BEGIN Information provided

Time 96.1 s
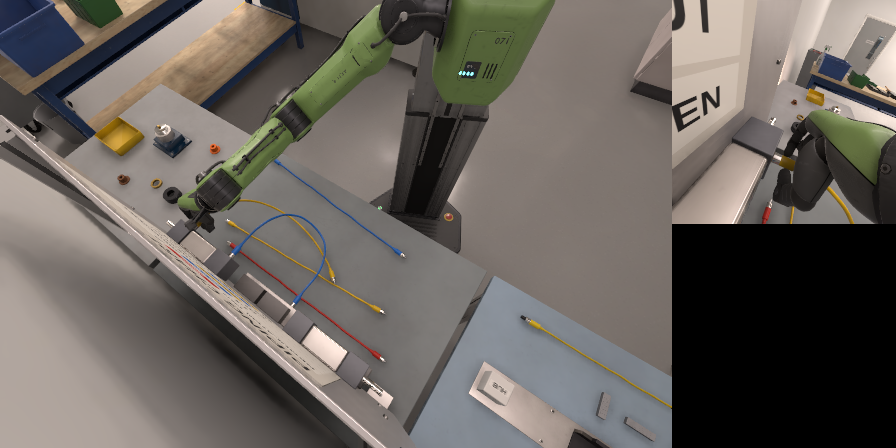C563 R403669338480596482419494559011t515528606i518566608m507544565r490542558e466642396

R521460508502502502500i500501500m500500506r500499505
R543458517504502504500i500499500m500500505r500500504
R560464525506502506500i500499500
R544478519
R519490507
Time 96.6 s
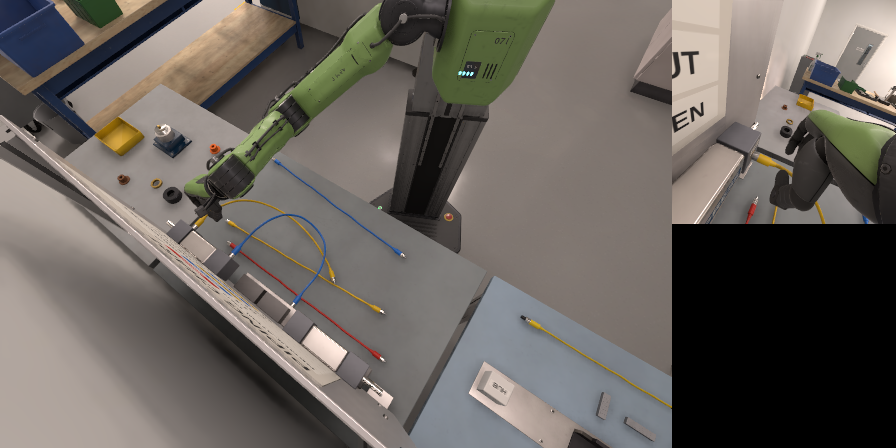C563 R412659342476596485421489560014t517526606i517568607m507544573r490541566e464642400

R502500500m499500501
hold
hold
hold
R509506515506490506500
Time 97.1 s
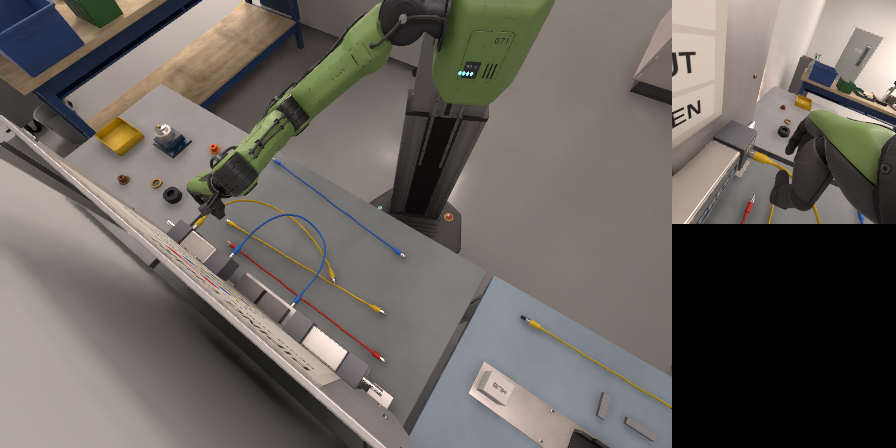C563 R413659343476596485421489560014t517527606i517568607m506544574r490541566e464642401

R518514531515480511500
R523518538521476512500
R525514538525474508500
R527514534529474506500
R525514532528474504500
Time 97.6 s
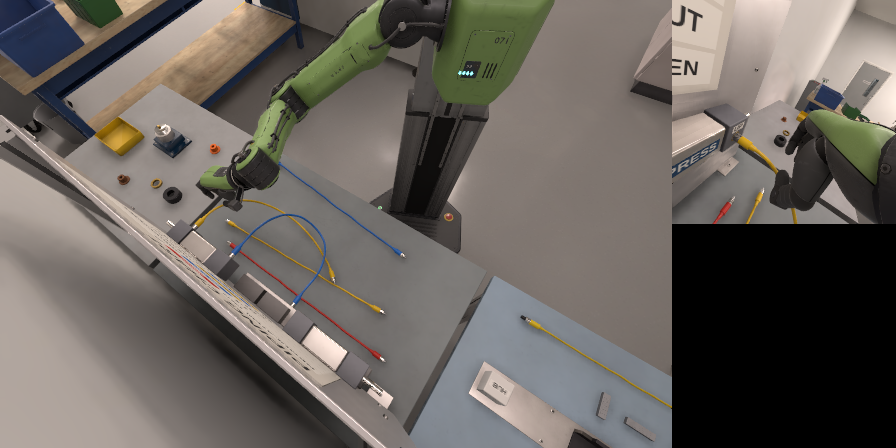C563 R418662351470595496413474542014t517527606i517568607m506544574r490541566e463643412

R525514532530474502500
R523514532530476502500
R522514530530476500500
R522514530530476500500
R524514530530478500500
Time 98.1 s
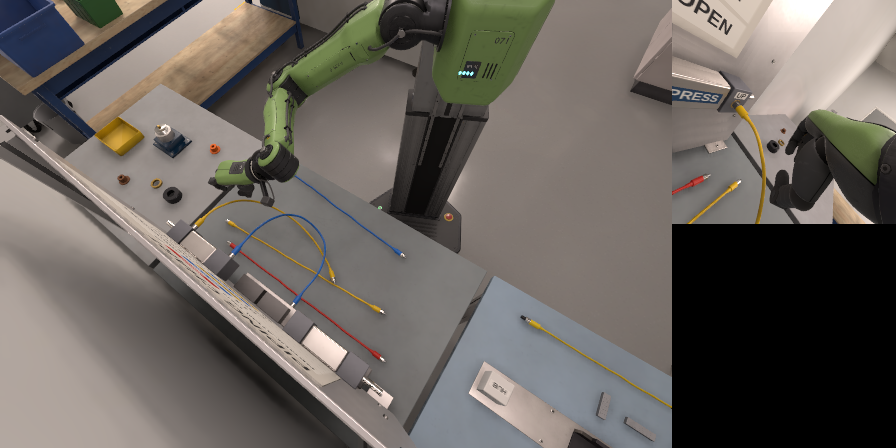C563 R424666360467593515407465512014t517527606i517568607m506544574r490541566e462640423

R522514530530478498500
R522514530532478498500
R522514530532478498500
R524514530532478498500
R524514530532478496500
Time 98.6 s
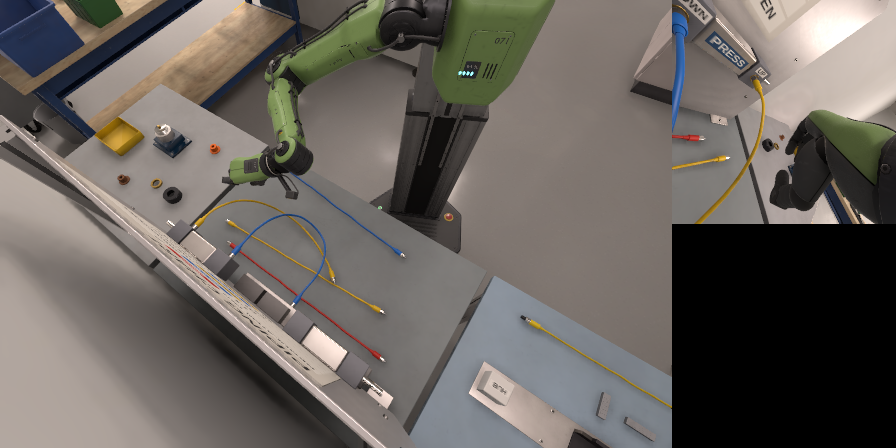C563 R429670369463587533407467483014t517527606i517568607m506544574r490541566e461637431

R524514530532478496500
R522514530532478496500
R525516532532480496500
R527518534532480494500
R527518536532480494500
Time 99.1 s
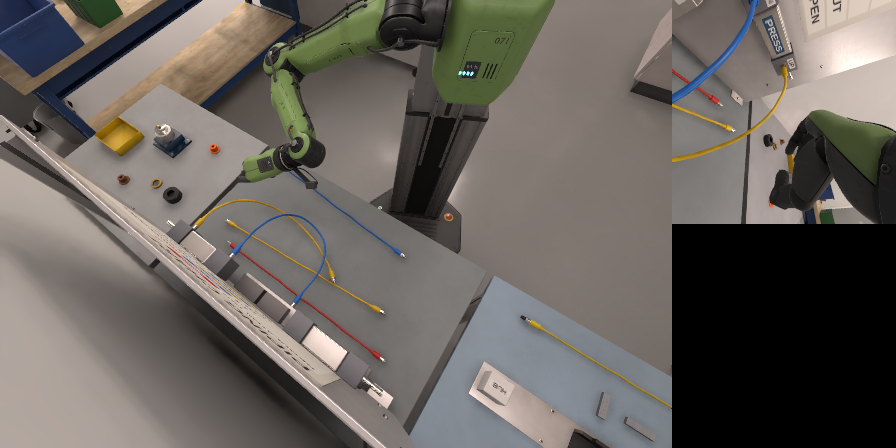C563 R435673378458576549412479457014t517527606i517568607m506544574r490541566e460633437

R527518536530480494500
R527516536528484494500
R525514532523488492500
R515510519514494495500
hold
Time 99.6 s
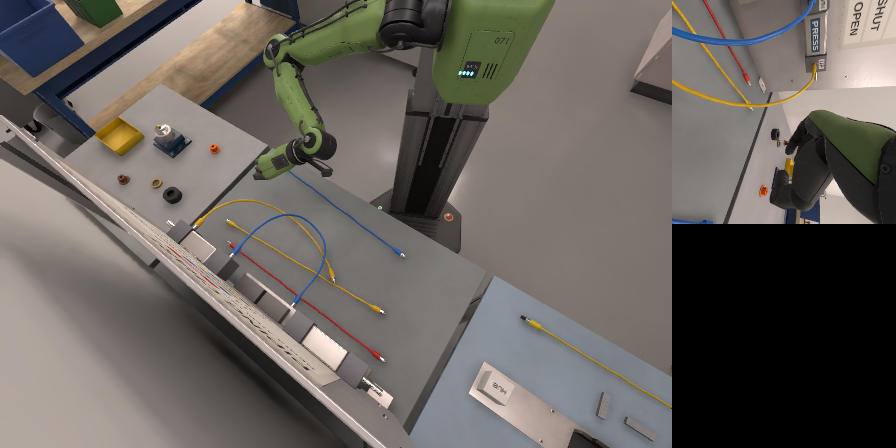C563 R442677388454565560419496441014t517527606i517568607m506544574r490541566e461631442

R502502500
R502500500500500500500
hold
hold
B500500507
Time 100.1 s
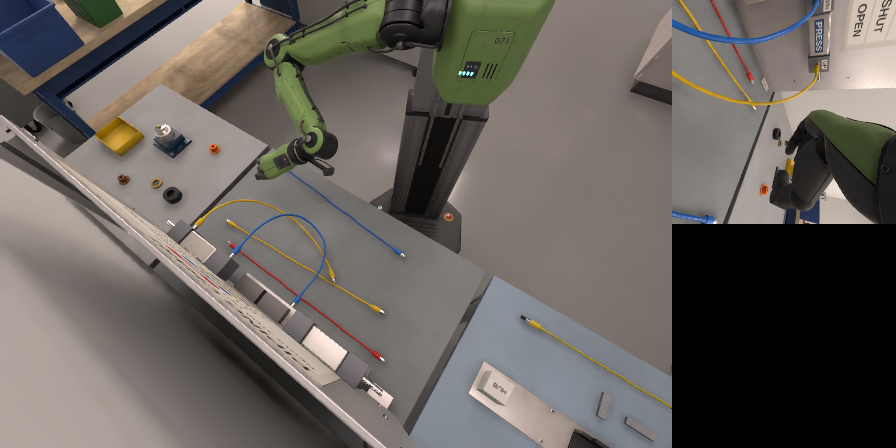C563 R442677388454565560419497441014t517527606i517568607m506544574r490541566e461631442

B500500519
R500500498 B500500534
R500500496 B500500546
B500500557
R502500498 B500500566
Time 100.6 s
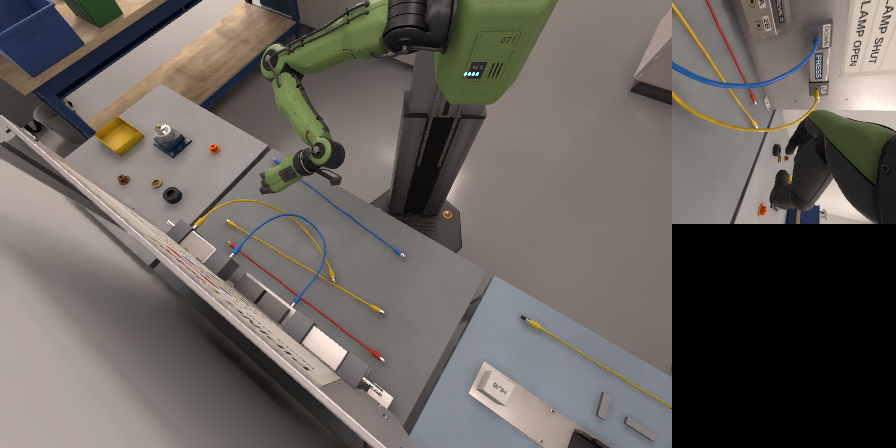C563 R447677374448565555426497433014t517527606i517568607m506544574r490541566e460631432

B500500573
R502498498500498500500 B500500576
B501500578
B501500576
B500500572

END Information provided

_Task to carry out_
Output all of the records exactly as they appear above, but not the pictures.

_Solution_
Time 96.1 s
C563 R403669338480596482419494559011t515528606i518566608m507544565r490542558e466642396

R521460508502502502500i500501500m500500506r500499505
R543458517504502504500i500499500m500500505r500500504
R560464525506502506500i500499500
R544478519
R519490507
Time 96.6 s
C563 R412659342476596485421489560014t517526606i517568607m507544573r490541566e464642400

R502500500m499500501
hold
hold
hold
R509506515506490506500
Time 97.1 s
C563 R413659343476596485421489560014t517527606i517568607m506544574r490541566e464642401

R518514531515480511500
R523518538521476512500
R525514538525474508500
R527514534529474506500
R525514532528474504500
Time 97.6 s
C563 R418662351470595496413474542014t517527606i517568607m506544574r490541566e463643412

R525514532530474502500
R523514532530476502500
R522514530530476500500
R522514530530476500500
R524514530530478500500
Time 98.1 s
C563 R424666360467593515407465512014t517527606i517568607m506544574r490541566e462640423

R522514530530478498500
R522514530532478498500
R522514530532478498500
R524514530532478498500
R524514530532478496500
Time 98.6 s
C563 R429670369463587533407467483014t517527606i517568607m506544574r490541566e461637431

R524514530532478496500
R522514530532478496500
R525516532532480496500
R527518534532480494500
R527518536532480494500
Time 99.1 s
C563 R435673378458576549412479457014t517527606i517568607m506544574r490541566e460633437

R527518536530480494500
R527516536528484494500
R525514532523488492500
R515510519514494495500
hold
Time 99.6 s
C563 R442677388454565560419496441014t517527606i517568607m506544574r490541566e461631442

R502502500
R502500500500500500500
hold
hold
B500500507
Time 100.1 s
C563 R442677388454565560419497441014t517527606i517568607m506544574r490541566e461631442

B500500519
R500500498 B500500534
R500500496 B500500546
B500500557
R502500498 B500500566
Time 100.6 s
C563 R447677374448565555426497433014t517527606i517568607m506544574r490541566e460631432

B500500573
R502498498500498500500 B500500576
B501500578
B501500576
B500500572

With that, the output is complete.